A description of two case studies undertaken by the Authors on this subject is summarized in the following paragraphs.

2. The Sri Lanka study
In 1999, in the framework of the assistance provided to the FAO project TCP/SRL/6712 “Revitalization and Acceleration of Aquaculture Development” in its inventory and monitoring of shrimp farms in northwestern Sri Lanka (Fig. 1), a pilot study was conducted with a view to develop and field test adequate methodologies for future use in similar environments elsewhere.

Inventory and monitoring of shrimp farms are essential tools for decision-making on aquaculture development, including regulatory laws, environmental protection and revenue collection. The Sri Lanka Government required up to date information on the spatial distribution of shrimp farms in order to enforce development regulations and to ensure a productive environment for shrimp farming with the least impact on the other uses of land and water resources. The FAO project TCP/SRL/6712 provided an unique opportunity to test under operative conditions an innovative methodology for inventory and monitoring of shrimp farms and the support of a field team for the ground verification of the results and, thus, of the methodology’s accuracy.

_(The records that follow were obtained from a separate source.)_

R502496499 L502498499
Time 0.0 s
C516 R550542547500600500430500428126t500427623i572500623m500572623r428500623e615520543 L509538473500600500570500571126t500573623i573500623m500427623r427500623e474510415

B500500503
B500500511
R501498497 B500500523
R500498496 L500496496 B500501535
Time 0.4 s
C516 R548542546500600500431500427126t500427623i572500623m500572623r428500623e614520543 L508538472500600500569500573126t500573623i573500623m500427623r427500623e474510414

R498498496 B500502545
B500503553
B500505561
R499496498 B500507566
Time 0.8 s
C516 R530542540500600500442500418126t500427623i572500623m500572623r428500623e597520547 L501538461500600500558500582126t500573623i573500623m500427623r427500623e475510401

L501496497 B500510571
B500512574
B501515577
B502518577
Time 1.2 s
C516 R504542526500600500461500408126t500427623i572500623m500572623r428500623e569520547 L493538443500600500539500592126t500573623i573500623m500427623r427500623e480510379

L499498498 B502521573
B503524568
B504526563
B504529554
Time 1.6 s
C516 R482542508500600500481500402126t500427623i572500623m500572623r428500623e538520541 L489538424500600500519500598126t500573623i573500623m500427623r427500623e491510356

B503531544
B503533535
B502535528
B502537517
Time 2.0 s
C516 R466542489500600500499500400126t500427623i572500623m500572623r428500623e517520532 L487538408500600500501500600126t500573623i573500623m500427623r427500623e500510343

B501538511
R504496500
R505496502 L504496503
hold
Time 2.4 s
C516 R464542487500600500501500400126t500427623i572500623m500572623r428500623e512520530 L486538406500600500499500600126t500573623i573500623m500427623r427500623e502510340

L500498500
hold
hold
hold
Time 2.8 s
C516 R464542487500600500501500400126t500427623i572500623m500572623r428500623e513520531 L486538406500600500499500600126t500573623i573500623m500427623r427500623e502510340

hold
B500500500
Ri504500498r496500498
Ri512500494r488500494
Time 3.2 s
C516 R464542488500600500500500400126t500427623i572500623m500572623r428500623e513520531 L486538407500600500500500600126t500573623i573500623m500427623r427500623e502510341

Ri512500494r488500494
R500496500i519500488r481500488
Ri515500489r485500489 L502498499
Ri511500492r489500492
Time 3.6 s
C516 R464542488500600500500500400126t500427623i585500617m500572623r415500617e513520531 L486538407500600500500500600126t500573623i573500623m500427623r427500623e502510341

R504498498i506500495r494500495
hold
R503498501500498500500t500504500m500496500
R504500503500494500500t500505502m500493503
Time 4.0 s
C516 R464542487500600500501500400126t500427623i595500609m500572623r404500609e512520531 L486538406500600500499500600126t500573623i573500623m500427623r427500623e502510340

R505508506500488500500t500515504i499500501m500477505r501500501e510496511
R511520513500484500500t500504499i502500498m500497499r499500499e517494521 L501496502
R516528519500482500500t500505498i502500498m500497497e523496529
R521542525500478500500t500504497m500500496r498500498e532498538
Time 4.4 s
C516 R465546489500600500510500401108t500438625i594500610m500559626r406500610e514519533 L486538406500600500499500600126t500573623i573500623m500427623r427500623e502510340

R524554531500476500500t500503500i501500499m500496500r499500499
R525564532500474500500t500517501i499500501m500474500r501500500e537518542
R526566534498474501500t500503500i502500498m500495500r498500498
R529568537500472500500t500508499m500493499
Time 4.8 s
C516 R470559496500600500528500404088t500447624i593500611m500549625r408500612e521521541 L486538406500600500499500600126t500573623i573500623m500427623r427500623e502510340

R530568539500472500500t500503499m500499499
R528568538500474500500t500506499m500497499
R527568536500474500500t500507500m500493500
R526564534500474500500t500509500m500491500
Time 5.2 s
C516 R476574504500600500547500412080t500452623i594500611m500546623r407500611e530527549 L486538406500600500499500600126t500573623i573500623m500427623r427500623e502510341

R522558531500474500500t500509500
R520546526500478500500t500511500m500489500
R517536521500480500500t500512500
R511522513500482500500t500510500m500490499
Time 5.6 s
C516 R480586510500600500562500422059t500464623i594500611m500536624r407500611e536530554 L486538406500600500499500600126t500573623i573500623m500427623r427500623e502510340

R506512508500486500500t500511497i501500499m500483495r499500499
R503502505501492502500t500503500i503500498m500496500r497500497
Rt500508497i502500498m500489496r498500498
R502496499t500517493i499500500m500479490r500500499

It was immediately evident to the authors that satellite imaging radar was the only tool available for achieving good results. Synthetic Aperture Radar (SAR) data are unique for mapping shrimp farms, not only for their inherent all-weather capabilities, very important as shrimp farms occur in tropical and subtropical areas, but mainly because the backscatter from the dykes surrounding the ponds allows for recognition and separation of shrimp ponds from all other water covered surfaces. This is not possible with satellite data such as Landsat or SPOT, operating in the visible and near/mid infrared portion of the electromagnetic spectrum, because of the frequent clouds coverage and of the difficulty of discriminating the artisanal shrimp farms, with their small area and irregular shape, from other water covered surfaces, such as flooded rice paddies and flooded areas.